- Broomehill West
- Interactive map of Broomehill West
- Coordinates: 33°52′33″S 117°28′43″E﻿ / ﻿33.87571°S 117.47861°E
- Country: Australia
- State: Western Australia
- LGA: Shire of Broomehill–Tambellup;
- Location: 257 km (160 mi) SE of Perth; 137 km (85 mi) N of Albany; 21 km (13 mi) SW of Katanning;

Government
- • State electorate: Roe;
- • Federal division: O'Connor;

Area
- • Total: 627.1 km^{2} (242.1 sq mi)

Population
- • Total: 173 (SAL 2021)
- Postcode: 6318
Localities around Broomehill West
| Cherry Tree Pool | Carrolup | Murdong |
| Kojonup | Broomehill West | Broomehill East |
| Lumeah | Borderdale | Bobalong |

= Broomehill West, Western Australia =

Locality in the Shire of Broomehill-Tambellup, Western Australia

Broomehill West is a rural locality of the Shire of Broomehill–Tambellup of the Great Southern region of Western Australia, adjacent to the town of Broomehill. The Great Southern Highway and the Great Southern Railway, for the most part, form the eastern border of the locality.

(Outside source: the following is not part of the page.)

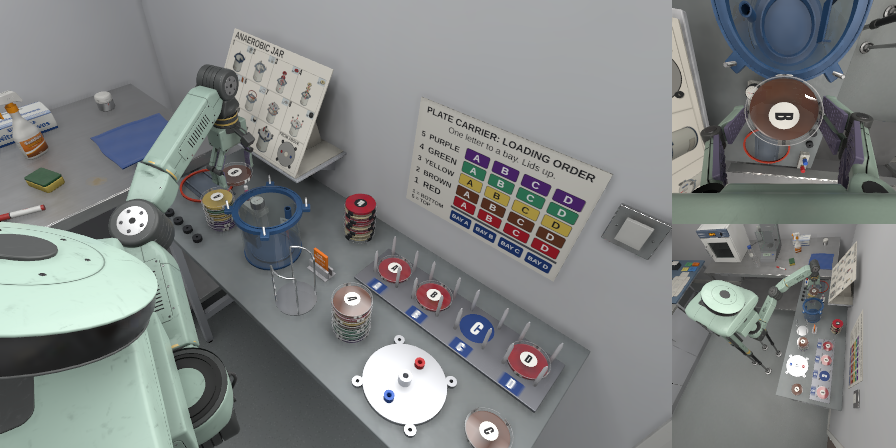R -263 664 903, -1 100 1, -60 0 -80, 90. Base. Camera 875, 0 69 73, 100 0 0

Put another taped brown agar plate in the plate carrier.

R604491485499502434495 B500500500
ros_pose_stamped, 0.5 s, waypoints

A small part of the gazetted townsite of Peringillup and a major part of the Peringillup Nature Reserve are located within Broomehill West.

Broomehill West is located on the traditional land of the Kaniyang people of the Noongar nation.

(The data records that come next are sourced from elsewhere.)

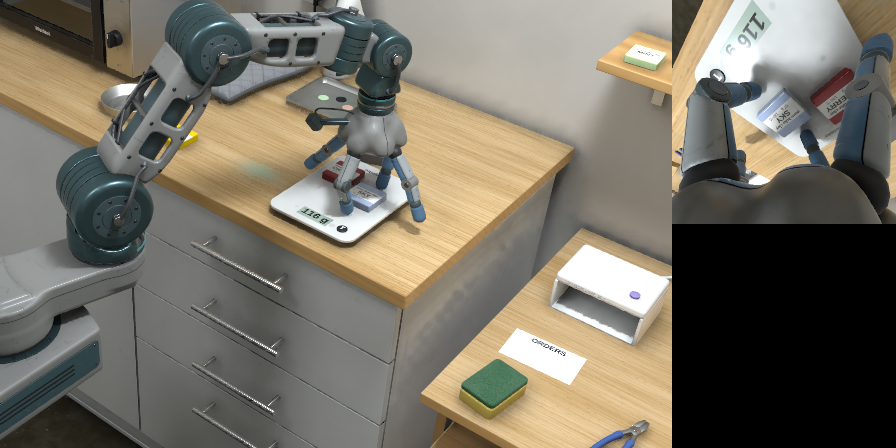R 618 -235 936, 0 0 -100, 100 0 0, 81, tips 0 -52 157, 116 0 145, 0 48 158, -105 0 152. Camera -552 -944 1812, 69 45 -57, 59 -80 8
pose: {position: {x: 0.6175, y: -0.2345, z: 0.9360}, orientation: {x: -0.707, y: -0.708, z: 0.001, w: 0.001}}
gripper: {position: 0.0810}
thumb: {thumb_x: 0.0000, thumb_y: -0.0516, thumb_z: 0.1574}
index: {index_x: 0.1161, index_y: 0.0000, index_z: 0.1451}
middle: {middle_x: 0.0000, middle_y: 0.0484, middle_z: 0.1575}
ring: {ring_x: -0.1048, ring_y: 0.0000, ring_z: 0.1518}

The townsite of Peringillup, located in the south-east of Broomehill West and in neighbouring Broomehill East, was established in 1907 as a siding on the Great Southern Railway. The town of Broomehill was established just prior to the completion of this railway in 1889, and gazetted in 1890.

The heritage listed Condeena Estate is located within Broomehill West, dating back to 1904.

==Nature reserve==
The Peringillup Nature Reserve was gazetted on 12 October 1979, has a size of 2.18 km2, and is located within the Avon Wheatbelt bioregion.